Verse 7 tells us that on the day when the Lord delivered His people, He would deliver the dwellings of Judah first so that the people of the house of David and the inhabit-ants of Jerusalem would not conclude that they were more important to God than the people of Judah. God would treat His people fairly. Like a father who loves all his children, God would not play favorites with Jerusalem. The countryside of Judah would be defended by God as well as those who lived in the great city of Jerusalem. The unfortified cities of Judah would be as victorious as the fortified city of Jerusalem with all her forces. In this deliverance no human force would receive the glory. The weak and defenseless would be delivered as well as the powerful and strong. God would be no respecter of persons.
In verse 8 the Lord promised to shield those who lived in Jerusalem and strengthen them so that even the feeblest among them would be like David. David was a mighty warrior. On that day God would make all His people like David the mighty warrior. Their enemies would not be able to stand against them. The house of David would be like God, with the Angel of the Lord going before them. They would be like God in the sense that He was in their midst. The Angel of God was going before them to bless and to strengthen them. To fight against Israel would be like fighting against God Himself. No one would be able to stand against them. Verse 9 tells us that on that day God would destroy all the nations that attacked Jerusalem. Yes, they had rejected their Messiah, but God had not rejected them. He still had a purpose. They were still special in his eyes.

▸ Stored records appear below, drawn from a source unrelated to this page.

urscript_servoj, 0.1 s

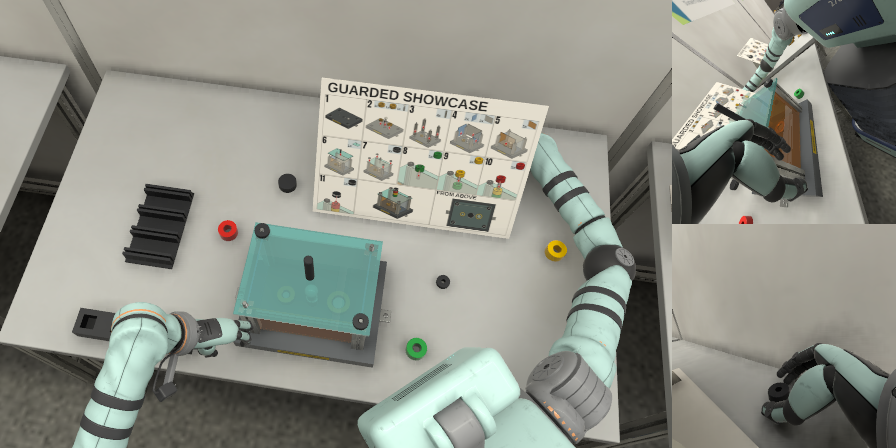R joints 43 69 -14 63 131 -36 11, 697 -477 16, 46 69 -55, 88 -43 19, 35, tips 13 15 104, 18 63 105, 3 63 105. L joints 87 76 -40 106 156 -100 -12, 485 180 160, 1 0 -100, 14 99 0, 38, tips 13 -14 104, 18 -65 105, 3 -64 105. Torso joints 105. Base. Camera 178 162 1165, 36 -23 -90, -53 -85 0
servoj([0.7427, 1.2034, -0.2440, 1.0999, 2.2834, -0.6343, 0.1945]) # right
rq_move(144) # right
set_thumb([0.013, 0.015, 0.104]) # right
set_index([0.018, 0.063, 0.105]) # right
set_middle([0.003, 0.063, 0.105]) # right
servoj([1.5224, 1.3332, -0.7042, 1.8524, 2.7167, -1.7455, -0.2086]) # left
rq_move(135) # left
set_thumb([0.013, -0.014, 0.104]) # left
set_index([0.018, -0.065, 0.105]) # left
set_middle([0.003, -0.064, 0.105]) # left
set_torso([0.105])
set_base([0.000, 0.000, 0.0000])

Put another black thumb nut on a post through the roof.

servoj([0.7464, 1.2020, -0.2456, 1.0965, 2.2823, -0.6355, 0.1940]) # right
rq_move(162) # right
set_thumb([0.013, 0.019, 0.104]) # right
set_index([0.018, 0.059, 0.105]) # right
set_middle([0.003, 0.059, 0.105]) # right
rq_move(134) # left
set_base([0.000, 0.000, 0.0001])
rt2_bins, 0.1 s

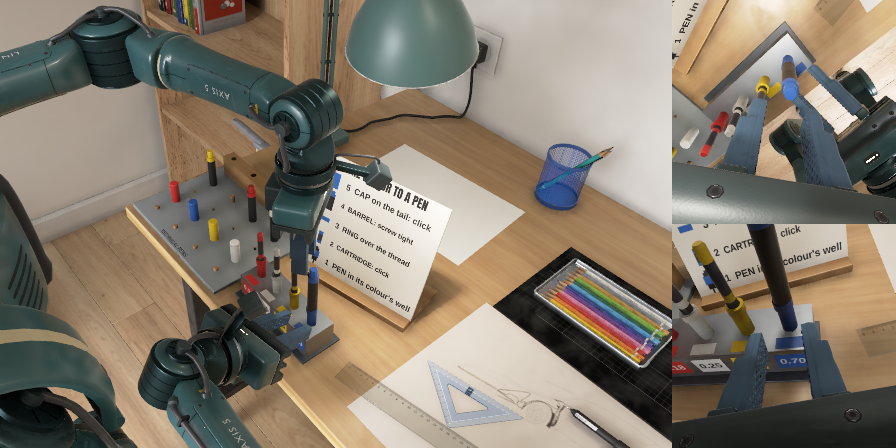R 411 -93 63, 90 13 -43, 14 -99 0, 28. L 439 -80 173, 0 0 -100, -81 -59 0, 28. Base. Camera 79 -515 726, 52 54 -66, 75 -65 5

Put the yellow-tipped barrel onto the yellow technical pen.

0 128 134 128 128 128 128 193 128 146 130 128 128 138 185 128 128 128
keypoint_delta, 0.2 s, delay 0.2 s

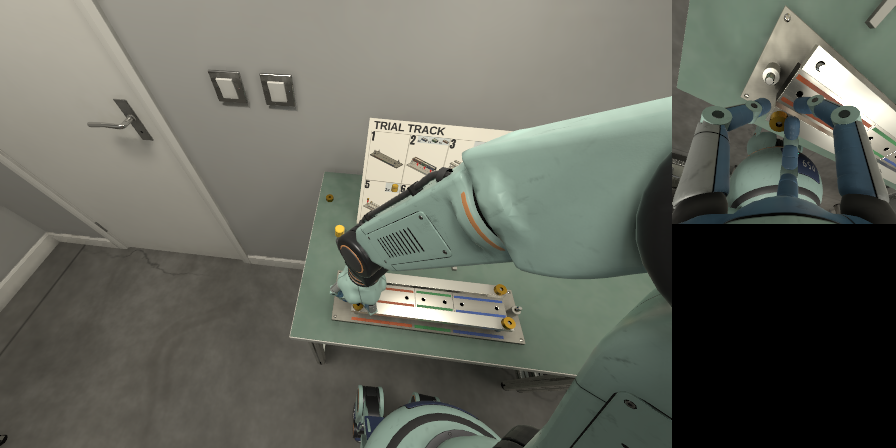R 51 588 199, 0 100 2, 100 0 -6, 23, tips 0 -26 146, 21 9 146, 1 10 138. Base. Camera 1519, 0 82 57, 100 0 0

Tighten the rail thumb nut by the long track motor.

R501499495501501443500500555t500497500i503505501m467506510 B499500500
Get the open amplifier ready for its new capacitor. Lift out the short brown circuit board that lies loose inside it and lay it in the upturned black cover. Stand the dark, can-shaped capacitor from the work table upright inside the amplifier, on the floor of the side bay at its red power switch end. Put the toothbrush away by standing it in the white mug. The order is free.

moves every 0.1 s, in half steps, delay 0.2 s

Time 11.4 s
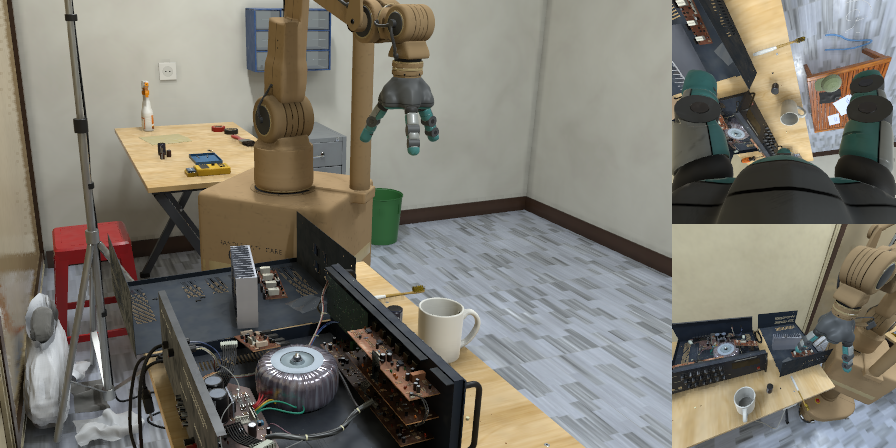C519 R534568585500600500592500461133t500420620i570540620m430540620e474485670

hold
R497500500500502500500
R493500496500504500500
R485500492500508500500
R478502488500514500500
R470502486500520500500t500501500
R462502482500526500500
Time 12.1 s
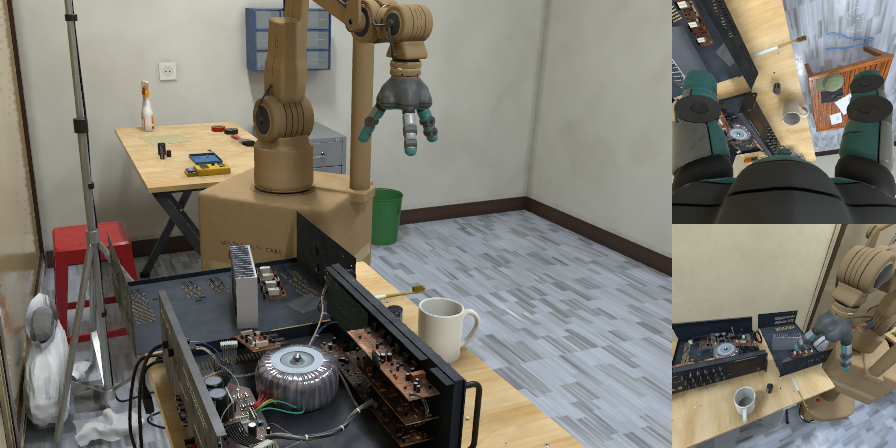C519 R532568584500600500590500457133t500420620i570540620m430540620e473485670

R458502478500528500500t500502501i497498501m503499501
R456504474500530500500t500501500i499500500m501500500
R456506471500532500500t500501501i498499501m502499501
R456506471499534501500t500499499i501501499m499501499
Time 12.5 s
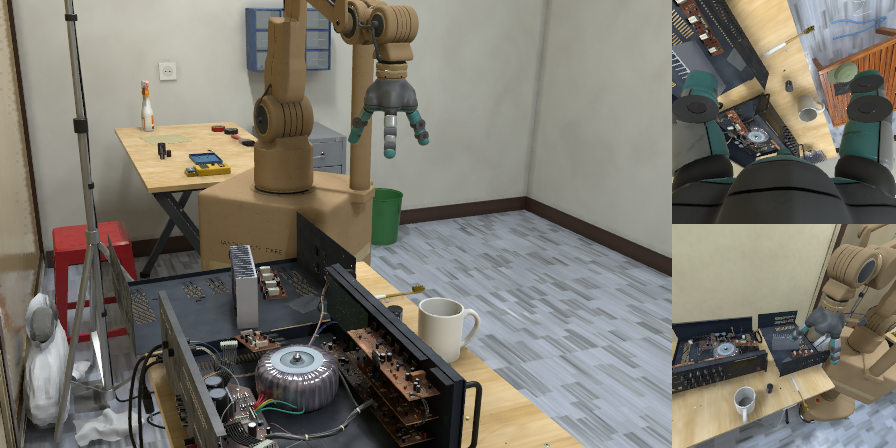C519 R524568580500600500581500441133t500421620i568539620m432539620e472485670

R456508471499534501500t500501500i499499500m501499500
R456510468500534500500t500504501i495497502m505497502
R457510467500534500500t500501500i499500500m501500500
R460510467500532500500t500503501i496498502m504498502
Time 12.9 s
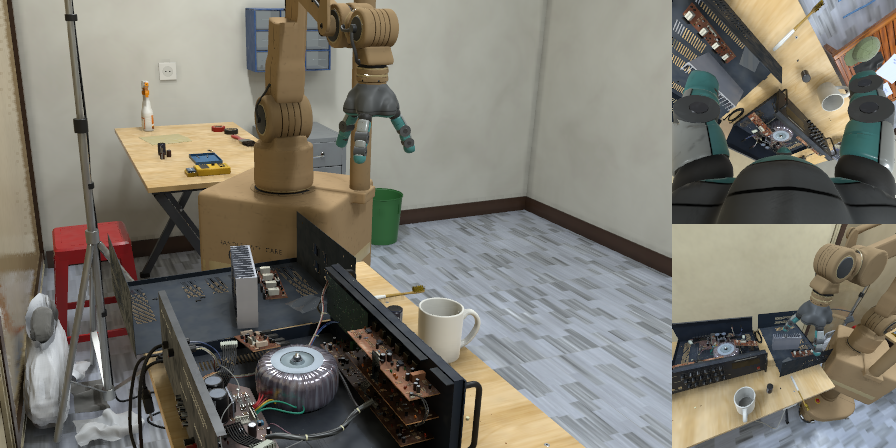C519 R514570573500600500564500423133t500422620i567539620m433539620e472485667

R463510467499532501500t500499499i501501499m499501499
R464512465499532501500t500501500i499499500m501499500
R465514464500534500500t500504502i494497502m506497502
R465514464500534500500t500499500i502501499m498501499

The day was coming when God would pour out a gracious spirit on His people (see verse 10). He would do a powerful spiritual work in their midst. God promised through Zechariah to pour out on the house of David a spirit of grace and supplication. God would shower them with His grace so that they would receive the benefits of His forgiveness and mercy. He would also put within them a spirit of supplication. Their hearts would be moved to cry out to God again. How we need to see that same spirit being poured out on our society today. Notice the result of this outpouring.
Verse 10 tells us that they would look on Him whom they had pierced and mourn for Him like one would mourn for their only child who had died. Who is the one they had pierced? This was the Lord Jesus Himself. God’s Spirit would so move among His people that they would be broken because of what they had done in putting the Lord Jesus on the cross. Have you felt that grief? Do you realize that it was for your sins that the Lord Jesus had to suffer and die? When God pours out his Spirit, there is a new recognition of the Lord Jesus and his work. There is a sense of repentance and grief for our sin. This is what God was going to do for His people.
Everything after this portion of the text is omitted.